With world attention growing on Chicago protests against this weekend’s NATO summit, the centennials of two cultural icons of American progressive protest are being celebrated here this week.

A series of events is commemorating what would have been Studs Terkel’s 100th birthday, including two events Wednesday, and a concert on Saturday marks Woody Guthrie’s centennial.

Studs and Woody had a lot in common.  Both were products of the Great Depression, Studs first finding his voice writing and acting for the WPA; Woody, having hitchhiked and ridden the rails to California, hosting and performing on a radio show for fellow Okie refugees from the Dust Bowl.
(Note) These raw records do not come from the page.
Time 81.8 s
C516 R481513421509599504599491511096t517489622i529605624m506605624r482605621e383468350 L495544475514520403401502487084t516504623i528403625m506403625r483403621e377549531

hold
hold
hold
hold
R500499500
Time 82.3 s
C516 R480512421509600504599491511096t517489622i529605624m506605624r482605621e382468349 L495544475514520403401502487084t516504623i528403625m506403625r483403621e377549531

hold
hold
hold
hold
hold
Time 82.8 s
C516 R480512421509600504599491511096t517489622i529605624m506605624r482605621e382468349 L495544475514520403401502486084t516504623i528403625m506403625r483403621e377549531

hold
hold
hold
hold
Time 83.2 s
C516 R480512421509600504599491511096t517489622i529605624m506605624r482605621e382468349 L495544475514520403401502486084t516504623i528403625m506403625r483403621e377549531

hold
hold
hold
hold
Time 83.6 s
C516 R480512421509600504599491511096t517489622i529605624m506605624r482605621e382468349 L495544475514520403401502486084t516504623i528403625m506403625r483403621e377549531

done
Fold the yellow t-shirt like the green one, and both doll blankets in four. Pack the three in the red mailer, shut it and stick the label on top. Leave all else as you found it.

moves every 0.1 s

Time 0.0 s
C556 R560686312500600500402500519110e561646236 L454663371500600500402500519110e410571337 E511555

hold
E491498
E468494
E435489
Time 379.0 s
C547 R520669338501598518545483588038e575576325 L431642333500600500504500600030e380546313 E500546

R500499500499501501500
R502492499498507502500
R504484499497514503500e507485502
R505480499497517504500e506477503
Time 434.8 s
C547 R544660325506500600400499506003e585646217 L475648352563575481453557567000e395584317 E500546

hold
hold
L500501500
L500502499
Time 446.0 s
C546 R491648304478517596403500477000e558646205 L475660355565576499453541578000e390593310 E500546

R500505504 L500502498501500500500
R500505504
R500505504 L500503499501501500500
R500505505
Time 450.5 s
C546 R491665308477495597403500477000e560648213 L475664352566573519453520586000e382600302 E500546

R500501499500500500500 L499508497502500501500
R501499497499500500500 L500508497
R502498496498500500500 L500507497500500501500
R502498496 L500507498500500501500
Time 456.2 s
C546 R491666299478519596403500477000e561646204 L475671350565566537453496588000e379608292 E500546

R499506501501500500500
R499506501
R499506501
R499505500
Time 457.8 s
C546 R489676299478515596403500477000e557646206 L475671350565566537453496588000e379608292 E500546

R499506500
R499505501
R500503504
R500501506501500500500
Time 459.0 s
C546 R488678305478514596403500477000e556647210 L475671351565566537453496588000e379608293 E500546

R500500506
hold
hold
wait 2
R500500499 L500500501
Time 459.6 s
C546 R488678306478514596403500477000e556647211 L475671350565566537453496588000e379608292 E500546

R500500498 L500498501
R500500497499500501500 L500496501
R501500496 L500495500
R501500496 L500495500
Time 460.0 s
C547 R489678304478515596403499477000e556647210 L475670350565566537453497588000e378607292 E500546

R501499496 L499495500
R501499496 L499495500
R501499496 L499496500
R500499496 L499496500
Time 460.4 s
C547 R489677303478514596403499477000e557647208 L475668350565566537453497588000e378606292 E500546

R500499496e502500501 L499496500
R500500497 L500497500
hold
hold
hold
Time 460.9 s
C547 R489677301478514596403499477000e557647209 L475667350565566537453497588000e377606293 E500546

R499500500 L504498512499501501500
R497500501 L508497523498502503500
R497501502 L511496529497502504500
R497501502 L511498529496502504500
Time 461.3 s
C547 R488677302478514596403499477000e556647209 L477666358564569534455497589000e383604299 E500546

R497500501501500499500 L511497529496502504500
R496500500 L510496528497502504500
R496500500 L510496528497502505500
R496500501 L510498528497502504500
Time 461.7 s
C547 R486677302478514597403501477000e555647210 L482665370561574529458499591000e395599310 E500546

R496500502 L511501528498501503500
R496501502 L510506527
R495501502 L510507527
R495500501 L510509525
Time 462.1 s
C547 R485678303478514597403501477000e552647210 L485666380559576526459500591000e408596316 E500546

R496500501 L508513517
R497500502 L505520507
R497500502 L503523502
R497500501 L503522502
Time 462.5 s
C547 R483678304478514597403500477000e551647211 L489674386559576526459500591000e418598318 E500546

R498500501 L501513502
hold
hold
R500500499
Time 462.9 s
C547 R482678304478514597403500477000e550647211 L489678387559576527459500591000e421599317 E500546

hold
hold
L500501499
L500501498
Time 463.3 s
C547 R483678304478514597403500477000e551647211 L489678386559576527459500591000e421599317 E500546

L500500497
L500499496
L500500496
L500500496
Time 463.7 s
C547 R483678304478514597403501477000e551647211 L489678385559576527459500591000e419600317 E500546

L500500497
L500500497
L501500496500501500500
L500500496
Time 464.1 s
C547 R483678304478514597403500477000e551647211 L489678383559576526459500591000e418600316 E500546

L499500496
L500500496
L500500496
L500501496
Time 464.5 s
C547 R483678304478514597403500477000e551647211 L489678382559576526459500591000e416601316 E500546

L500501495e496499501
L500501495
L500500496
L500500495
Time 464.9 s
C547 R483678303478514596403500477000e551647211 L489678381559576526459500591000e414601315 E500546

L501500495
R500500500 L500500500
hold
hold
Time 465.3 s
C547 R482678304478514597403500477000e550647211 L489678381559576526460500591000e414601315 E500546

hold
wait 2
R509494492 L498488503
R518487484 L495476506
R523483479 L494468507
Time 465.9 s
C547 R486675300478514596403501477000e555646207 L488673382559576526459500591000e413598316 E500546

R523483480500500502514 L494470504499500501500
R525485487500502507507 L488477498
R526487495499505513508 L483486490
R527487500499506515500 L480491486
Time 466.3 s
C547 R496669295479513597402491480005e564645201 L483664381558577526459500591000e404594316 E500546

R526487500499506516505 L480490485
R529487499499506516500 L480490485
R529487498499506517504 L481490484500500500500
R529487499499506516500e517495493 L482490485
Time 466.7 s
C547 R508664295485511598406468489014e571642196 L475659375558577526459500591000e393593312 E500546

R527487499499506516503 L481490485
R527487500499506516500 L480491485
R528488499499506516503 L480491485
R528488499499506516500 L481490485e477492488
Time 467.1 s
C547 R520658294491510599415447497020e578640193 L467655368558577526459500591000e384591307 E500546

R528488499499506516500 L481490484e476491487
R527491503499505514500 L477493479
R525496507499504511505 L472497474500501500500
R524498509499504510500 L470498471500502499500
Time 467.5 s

Both were prolific, Studs hosting a daily radio show on WFMT for 45 years and writing 18 books, many of them bestsellers, the final one at age 96; Woody writing thousands of songs.  Each created a body of work reflecting their close identification with ordinary people.  And both lent their talents to countless progressive causes, speaking and performing at innumerable protest rallies.

As a disc jockey in the 1940s, Studs was “one of the first to promote artists like Mahalia Jackson, Pete Seeger, Woody Guthrie, Big Bill Broonzy,” according to his New York Times obituary.

And a Woody Guthrie song helped catalyze Studs’ career as an interviewer.  According to the Times, Studs contacted WFMT and began working there after hearing the station broadcast Woody Guthrie in 1952 and wondering, “Who plays Guthrie records besides me?”

Fittingly, Terkel’s signature sign-off on his radio show came from “Talking Union Blues,” by Guthrie’s Almanac Singers: “Take it easy, but take it.”

The Studs Terkel Centennial Committee holds a 100th birthday party at 5:30 p.m. on Wednesday, May 16, at the Newberry Library (60 W. Walton), blocks from the Grand-Wells Hotel where Studs grew up, and across the street from Bughouse Square, where he was schooled by soap-box oraters.  Writers, activists, journalists and historians will share Terkel stories.  It’s free, and there’s cake.